Albert Barnes Commentary


Albert Barnes Commentary
"O Jehovah, rebuke me not in thine anger, Neither chasten me in thy hot displeasure." — Psalms 6:1 (ASV)
O Lord, rebuke me not in your anger - as if God was rebuking him through the affliction He was bringing upon him. This is the point on which the psalmist's attention is now fixed. He had apparently been contemplating his afflictions and inquiring into their cause. He was led to the conclusion that his suffering might be for his sins, and that his trials were to be interpreted as proof that God was angry with him. He speaks, therefore, of God as visiting him in His anger and in His hot displeasure, and pleads with Him that He would not thus rebuke and chasten him.
The word rebuke here, like the word rendered chasten, properly refers to the reproof of an offender by words, but may also be used to denote the reproof God administers by His providential dealings when He brings judgment upon anyone for his sins. This is the meaning here.
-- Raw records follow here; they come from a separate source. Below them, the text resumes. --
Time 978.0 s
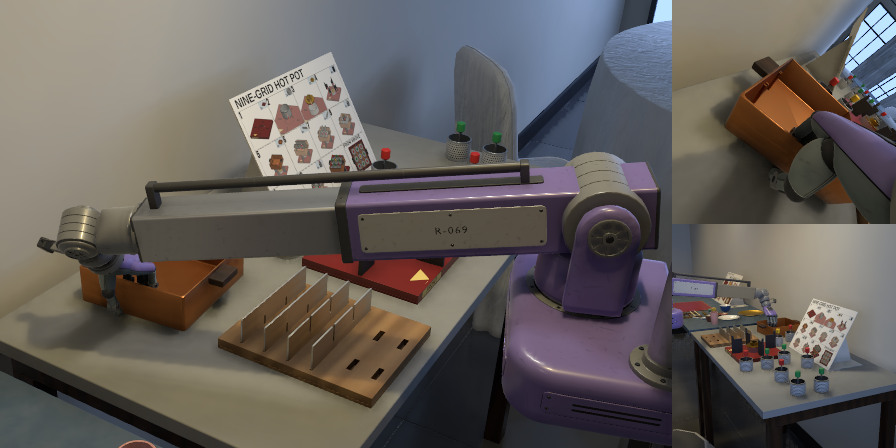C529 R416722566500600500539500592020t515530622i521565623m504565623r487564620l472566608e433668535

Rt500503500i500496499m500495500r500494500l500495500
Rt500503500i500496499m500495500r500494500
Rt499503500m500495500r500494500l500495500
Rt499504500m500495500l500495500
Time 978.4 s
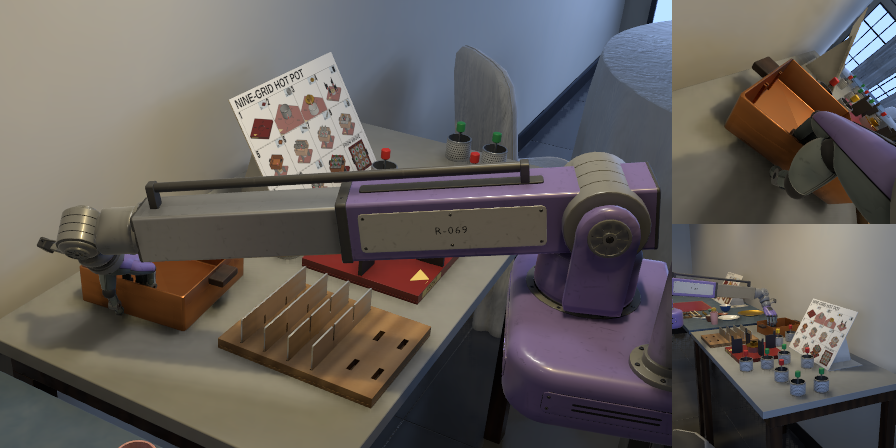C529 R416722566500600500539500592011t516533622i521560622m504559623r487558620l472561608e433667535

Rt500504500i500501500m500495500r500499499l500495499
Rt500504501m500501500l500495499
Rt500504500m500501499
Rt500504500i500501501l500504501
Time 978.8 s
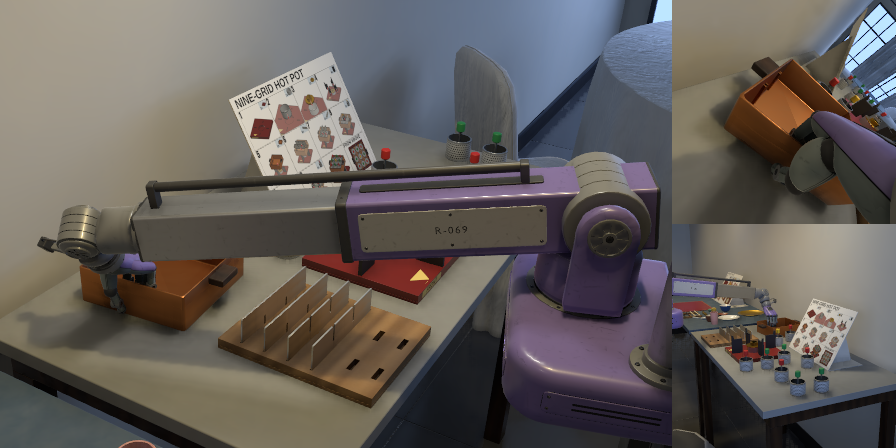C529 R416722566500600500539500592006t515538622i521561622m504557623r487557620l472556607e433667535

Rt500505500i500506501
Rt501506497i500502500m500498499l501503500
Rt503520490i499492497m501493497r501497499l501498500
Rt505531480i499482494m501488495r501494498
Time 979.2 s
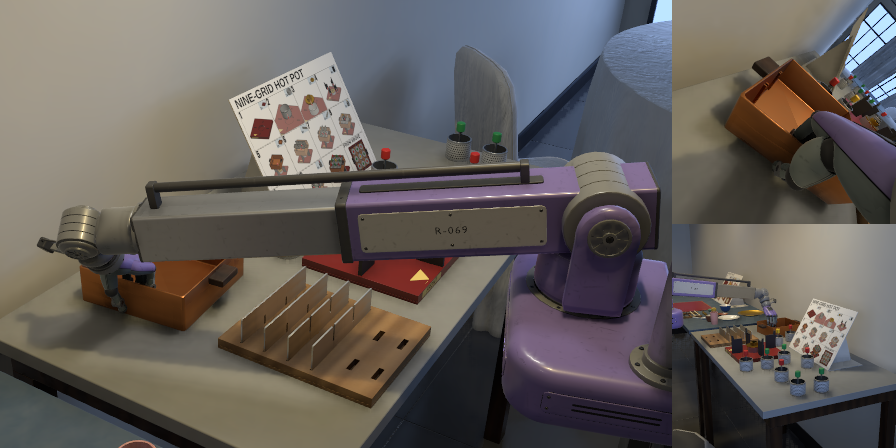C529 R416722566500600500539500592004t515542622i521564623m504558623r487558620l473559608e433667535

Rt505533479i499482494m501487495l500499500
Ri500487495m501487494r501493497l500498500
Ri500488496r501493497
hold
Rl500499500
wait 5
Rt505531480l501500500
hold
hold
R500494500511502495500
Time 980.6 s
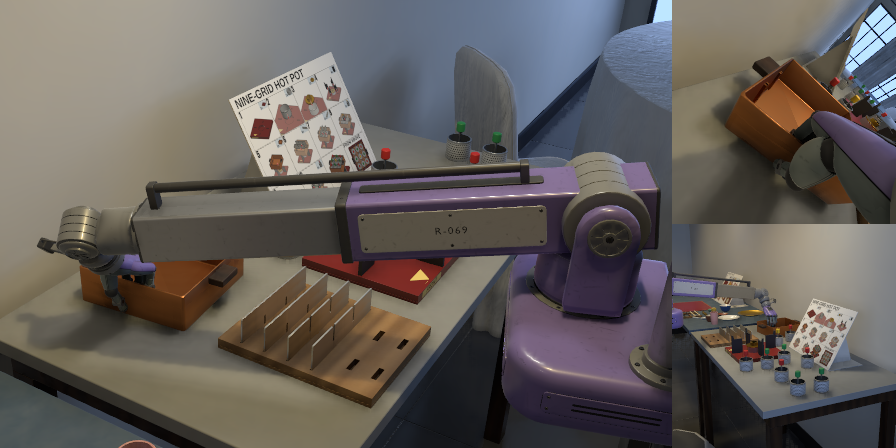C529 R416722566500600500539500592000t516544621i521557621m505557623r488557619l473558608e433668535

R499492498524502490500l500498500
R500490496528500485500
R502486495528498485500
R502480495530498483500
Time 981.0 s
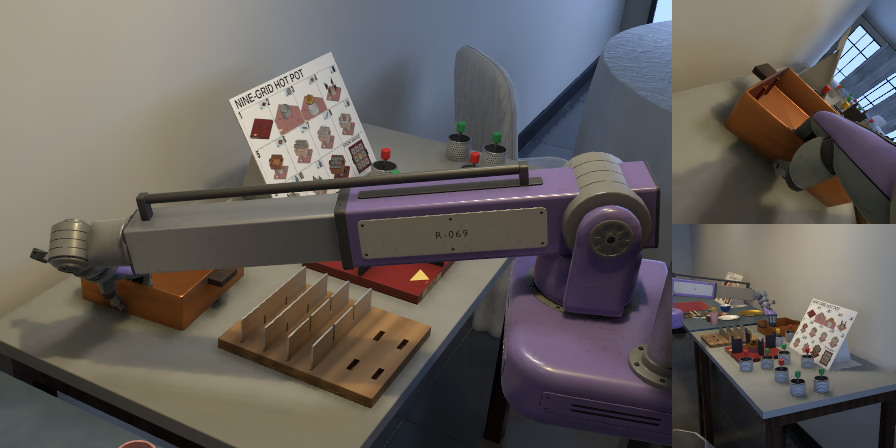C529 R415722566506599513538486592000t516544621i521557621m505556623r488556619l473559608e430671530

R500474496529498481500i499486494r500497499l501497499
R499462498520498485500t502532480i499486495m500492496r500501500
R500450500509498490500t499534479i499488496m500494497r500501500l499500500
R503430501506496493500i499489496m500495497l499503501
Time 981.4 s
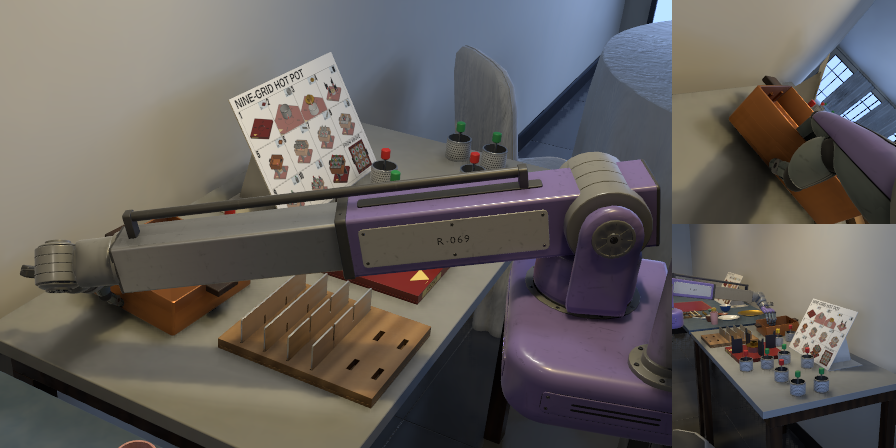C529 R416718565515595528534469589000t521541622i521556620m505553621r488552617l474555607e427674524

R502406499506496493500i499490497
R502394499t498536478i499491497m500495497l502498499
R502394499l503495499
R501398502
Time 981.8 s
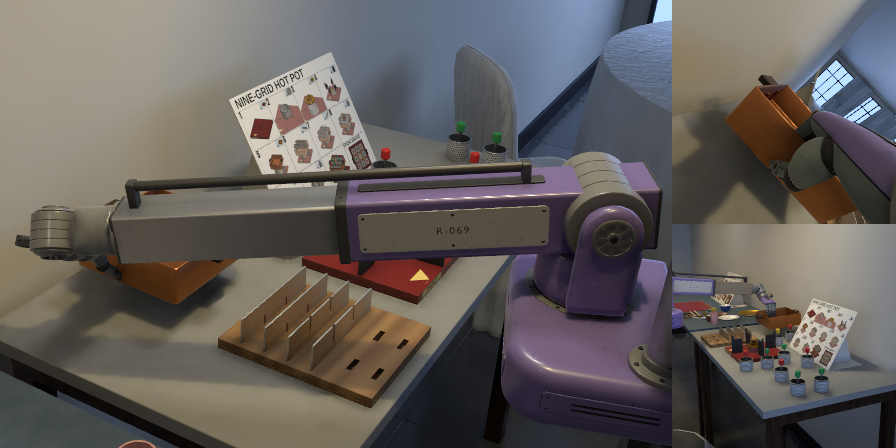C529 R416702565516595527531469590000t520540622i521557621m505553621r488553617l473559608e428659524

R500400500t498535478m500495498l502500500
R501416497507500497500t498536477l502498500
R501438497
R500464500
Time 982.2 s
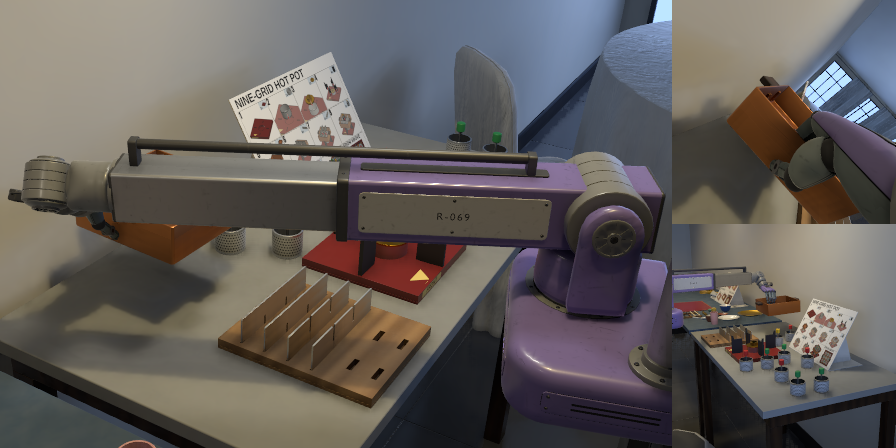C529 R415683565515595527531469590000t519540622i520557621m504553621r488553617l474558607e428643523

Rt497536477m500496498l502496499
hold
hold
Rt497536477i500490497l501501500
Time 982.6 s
The psalmist did not anticipate that God would openly reprove him for his sins; but he regarded God's dealings with him as such a reproof, and he pleads that the tokens of this reproof might be taken away. The whole language indicates a connection between suffering and sin—the feeling we have when afflicted that it must be on account of our sins.
Neither chasten me - This word denotes substantially the same thing and is used here in the sense of punishing.
In your hot displeasure - literally, in your heat. We speak of anger or wrath as burning or consuming. Compare Genesis 39:19; Numbers 11:33; Deuteronomy 11:17; Psalms 106:40; Job 19:11; Job 32:2–3; and Psalms 2:12.